On 23 November 1987, Bjelke-Petersen visited Campbell at Government House, Brisbane to discuss a restructuring of his ministry. It was Bjelke-Petersen's wish to dissolve his entire ministry and be recommissioned as premier with a new distribution of ministerial portfolios, however Campbell's advice was for the premier to seek the individual resignations of those ministers he wanted removed from the ministry. After having approached five ministers about resigning from their offices and being refused by each one, the premier returned to Campbell on 24 November and requested the termination of the commissions of three of the five ministers. He also advised Campbell to dissolve the legislature and call a fresh election. Campbell balked at calling a new election for a legislature barely a year old, but did agree to the removal of the three ministers.

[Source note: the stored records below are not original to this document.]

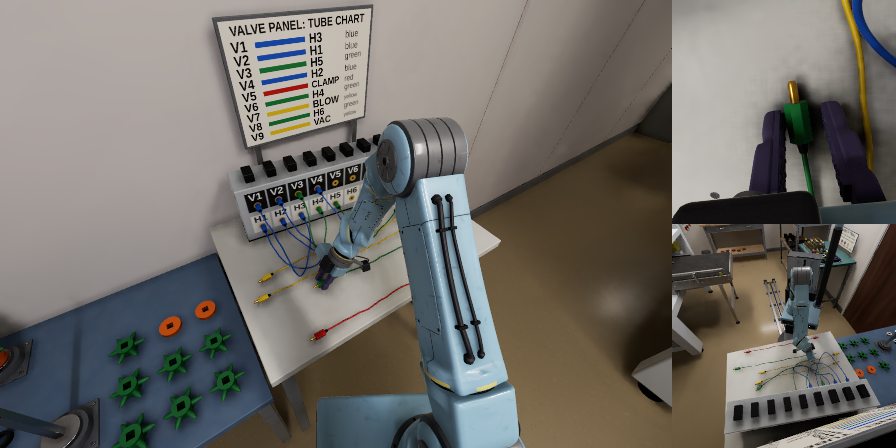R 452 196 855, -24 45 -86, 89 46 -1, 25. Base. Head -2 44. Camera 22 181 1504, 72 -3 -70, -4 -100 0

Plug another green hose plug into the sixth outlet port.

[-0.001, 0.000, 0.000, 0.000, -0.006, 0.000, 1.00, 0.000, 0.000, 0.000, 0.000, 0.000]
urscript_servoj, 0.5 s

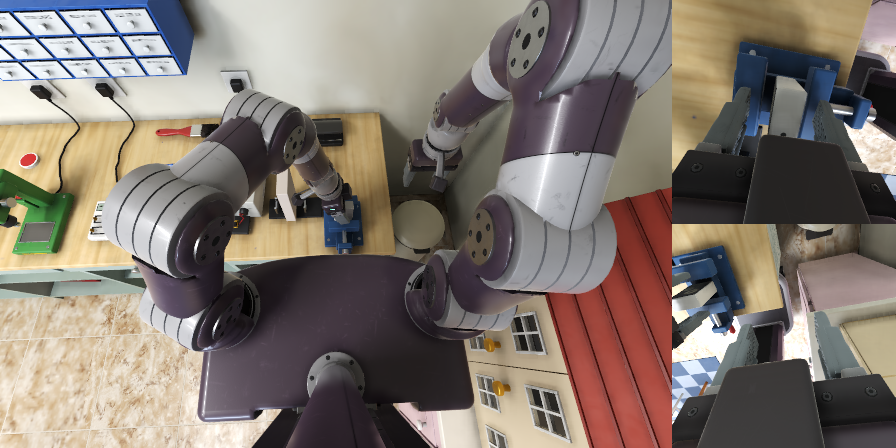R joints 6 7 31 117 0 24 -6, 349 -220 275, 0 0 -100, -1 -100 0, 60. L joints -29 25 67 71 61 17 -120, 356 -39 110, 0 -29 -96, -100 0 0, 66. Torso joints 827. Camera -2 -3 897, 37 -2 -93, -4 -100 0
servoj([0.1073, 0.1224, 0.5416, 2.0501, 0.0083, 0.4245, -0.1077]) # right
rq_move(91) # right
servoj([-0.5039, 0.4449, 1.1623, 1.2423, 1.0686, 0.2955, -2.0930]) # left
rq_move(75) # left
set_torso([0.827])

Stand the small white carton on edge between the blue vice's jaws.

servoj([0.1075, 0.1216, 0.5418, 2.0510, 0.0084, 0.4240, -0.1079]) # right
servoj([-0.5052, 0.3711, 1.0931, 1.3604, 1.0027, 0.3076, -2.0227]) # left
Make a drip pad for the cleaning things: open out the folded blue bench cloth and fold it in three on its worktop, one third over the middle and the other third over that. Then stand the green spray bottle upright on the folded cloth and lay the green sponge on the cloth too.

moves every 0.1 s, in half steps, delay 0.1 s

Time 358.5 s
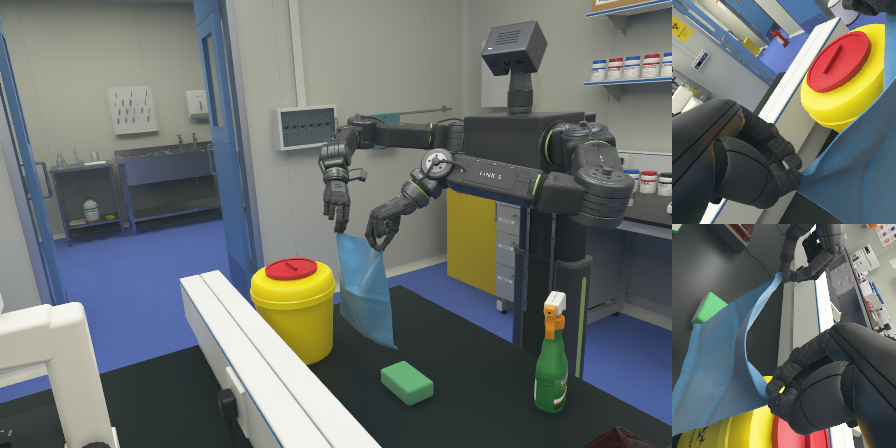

Although the government's problems were already serious, the difficulty for Campbell really began on 26 November. That day, a spill motion carried in the National party room. Bjelke-Petersen had not anticipated this party-room coup and did not even attend the meeting. He thus did not nominate for the ensuing leadership ballot, which was won by one of the dismissed ministers, Mike Ahern. In accordance with normal convention, Ahern wrote to Campbell seeking to be commissioned as premier in place of Bjelke-Petersen. This should have been a pro forma request, because the Nationals had a majority in their own right. However, Bjelke-Petersen touched off a constitutional crisis when he refused to resign his commission. Campbell refused to use his reserve power to terminate it after receiving legal advice that he should only dismiss Bjelke-Petersen and commission Ahern if Bjelke-Petersen lost a vote of no confidence. There were also fears that Bjelke-Petersen might advise Campbell to dissolve parliament and call elections. Some sections of the press attacked Campbell for his apparent inactivity during the crisis, while other voices within the legal and political world supported his course of action. As the Sydney Morning Herald had described this tense situation, Queensland now had a "Premier who is not leader" and the National Party a "Leader who is not Premier". The crisis
ended only when Bjelke-Petersen retired from politics on 1 December. Campbell was later praised by many in the media for his handling of the situation.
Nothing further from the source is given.